Once there, the movie devolves into a typical serial killer flick, with hapless, unsuspecting people showing up and getting killed. Here's where some of the great camerawork comes in, as Dan's place is dimly-lit and Ryan's got some nifty light effects built in (though you have to wonder how some of his unsuspecting victims didn't see those lights behind them), so we get a succession of interesting stalking scenes; the problem is there's no bones holding up this skin.
A moderately interesting, if unfulfilling, way to kill an hour and a half. **
Everything That Is Bad About Direct-To-Video Movies, All At Once. When viewing a low-budget, straight-to-video horror flick, one should know not to expect much. But when a movie is packaged in such a deceiving way, with a plot summary that hints at a possibly intriguing story, it's easy to be fooled. You always want to give the underdog a chance, to discover a gem that was created by the sweat and blood of a hard-working filmmaker and his miniscule crew. "Machined" is that low-budget, straight-to-video, shot on a shoe-string budget movie, but without all of the glories of high quality independent film-making.

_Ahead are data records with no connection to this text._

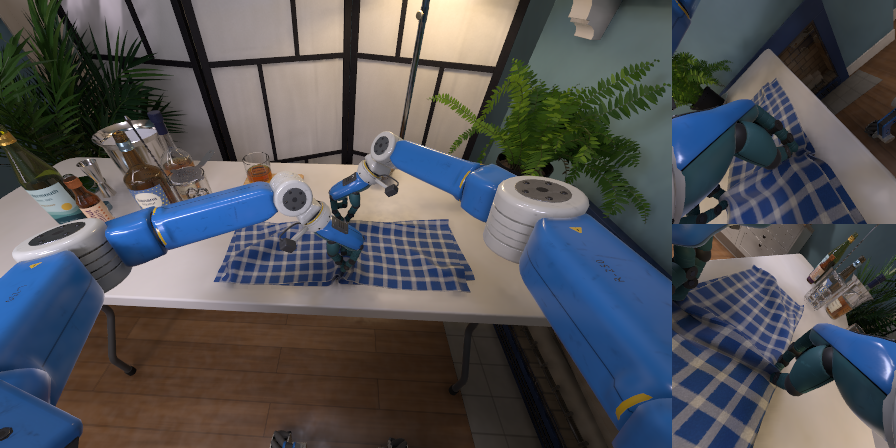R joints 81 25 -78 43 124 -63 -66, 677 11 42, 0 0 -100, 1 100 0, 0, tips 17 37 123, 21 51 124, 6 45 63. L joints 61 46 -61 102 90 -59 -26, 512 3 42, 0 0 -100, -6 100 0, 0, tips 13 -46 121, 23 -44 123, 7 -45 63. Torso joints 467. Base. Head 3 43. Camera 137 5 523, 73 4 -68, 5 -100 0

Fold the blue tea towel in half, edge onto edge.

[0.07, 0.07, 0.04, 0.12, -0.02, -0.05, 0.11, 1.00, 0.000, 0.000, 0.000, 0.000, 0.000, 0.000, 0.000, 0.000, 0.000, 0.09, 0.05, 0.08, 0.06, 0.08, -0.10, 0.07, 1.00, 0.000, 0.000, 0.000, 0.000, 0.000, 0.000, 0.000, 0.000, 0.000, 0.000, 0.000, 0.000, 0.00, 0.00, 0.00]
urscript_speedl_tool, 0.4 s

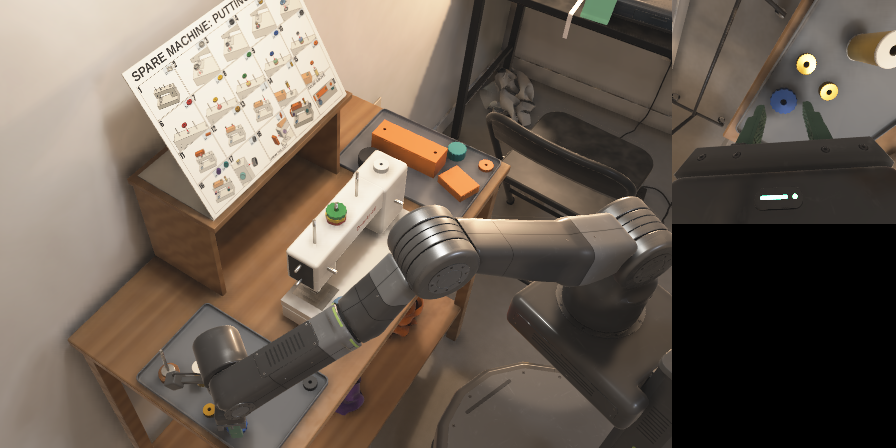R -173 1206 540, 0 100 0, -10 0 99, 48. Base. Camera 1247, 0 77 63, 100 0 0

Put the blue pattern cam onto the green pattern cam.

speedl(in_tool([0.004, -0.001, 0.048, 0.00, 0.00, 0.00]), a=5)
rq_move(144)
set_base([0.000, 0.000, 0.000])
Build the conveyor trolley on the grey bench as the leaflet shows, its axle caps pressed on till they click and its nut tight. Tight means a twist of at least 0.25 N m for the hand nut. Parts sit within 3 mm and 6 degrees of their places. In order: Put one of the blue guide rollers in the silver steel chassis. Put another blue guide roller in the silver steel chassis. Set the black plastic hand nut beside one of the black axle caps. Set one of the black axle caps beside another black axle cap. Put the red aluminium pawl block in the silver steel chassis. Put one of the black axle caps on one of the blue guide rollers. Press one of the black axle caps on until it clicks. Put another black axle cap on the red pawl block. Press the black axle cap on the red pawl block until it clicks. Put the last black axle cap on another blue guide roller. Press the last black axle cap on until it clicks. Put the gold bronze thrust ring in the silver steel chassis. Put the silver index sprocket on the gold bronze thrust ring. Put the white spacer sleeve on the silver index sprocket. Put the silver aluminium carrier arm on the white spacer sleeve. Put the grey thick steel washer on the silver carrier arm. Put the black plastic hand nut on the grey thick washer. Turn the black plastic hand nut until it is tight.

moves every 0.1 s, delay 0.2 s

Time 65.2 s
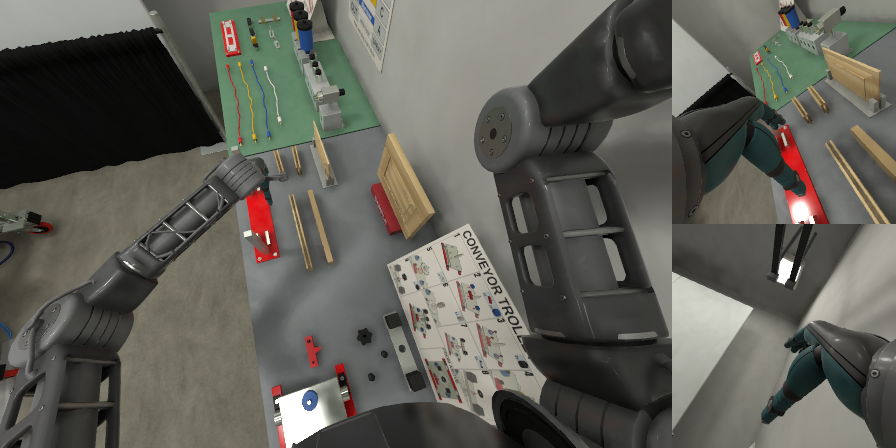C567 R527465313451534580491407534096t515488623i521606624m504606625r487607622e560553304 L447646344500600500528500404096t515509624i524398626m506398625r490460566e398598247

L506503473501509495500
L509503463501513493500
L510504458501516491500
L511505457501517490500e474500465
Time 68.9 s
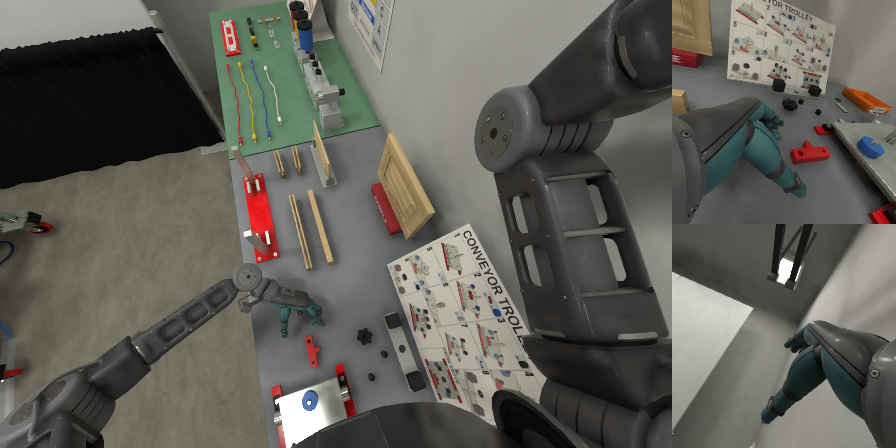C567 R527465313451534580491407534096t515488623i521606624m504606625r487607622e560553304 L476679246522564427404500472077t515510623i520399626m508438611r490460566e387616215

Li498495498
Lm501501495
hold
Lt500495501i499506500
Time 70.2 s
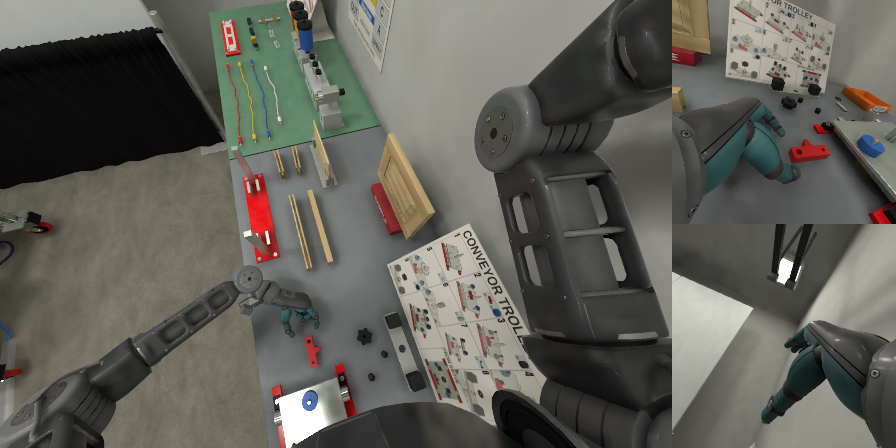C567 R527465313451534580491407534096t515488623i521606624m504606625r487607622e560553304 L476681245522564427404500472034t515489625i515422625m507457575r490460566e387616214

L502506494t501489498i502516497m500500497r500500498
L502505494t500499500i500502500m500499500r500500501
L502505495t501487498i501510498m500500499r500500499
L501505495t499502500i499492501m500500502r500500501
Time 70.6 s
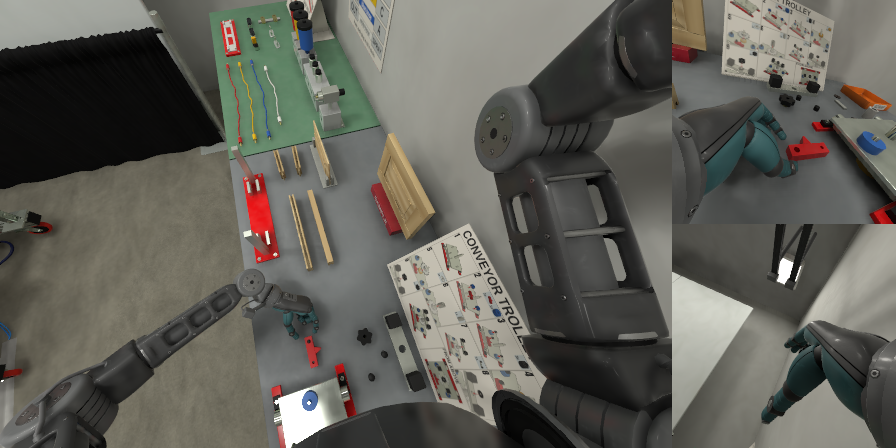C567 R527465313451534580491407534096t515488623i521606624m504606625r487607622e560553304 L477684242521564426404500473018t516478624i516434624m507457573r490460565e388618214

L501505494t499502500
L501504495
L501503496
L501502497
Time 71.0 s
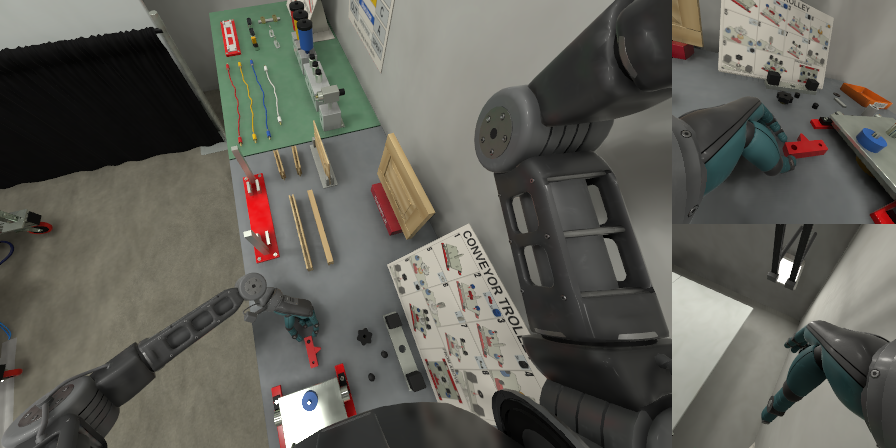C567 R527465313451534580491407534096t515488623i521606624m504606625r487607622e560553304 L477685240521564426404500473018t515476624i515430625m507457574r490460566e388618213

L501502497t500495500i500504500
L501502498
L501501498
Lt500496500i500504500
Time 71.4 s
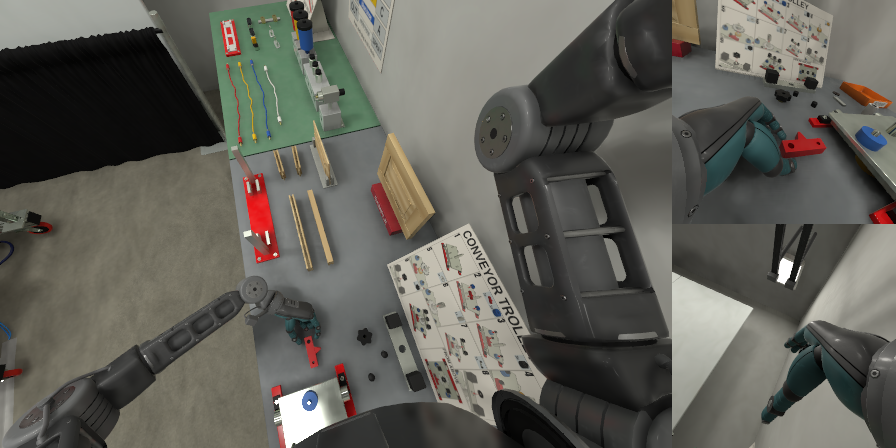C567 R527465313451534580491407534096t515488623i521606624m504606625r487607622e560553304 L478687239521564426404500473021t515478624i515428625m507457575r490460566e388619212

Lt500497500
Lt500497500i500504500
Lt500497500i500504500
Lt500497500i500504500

The main problem with "Machined" is that it is the first movie I have ever seen where the only plot you get is on the back of the DVD case. Had I not read this little summary, I wouldn't know that we were watching a movie about a guy named Motor Man Dan who collects body parts and performs experimental surgery in his garage to create his own monster. All the movie tells us is that we are following an overly hairy, overweight fellow who likes to watch people being killed by his robot that he somehow composed from an actual human being. Nevermind that we never get the slightest insight as to how "Dan" pulls it off, especially as he doesn't seem to be the smartest and most stable mechanic. See, there are much bigger improbabilities to behold. Such as two teenagers in a dark room who don't notice a maniac with freakin' lights on his head sneaking up behind them. Nor are they suspicious of a creepy mechanic who keeps twitching and refuses to wear a shirt. "Machined" carries little to no suspense. Not only did I not care about any of the characters, but I did not feel a single ounce of tension or fear when they were slaughtered, albeit, very clumsily.
You don't need money to create a good story, and that is the biggest problem with this movie. The creator, Craig McMahon didn't need to spend a single red cent on a single drop of blood. Nor did he need to try to give our killer a cool look. None of it matters in a good horror movie. All McMahon had to do was deliver us characters that had development behind them and whom we could actually relate to. Also, it wouldn't have hurt to have cast people who can actually act. At the very least, he could have written a story that makes sense and doesn't suffer from A.D.D. The bottom line with "Machined" is that it was a good idea gone wrong. The premise is interesting enough, but that's about it. You'll get more entertainment by looking at the DVD case than watching the actual movie.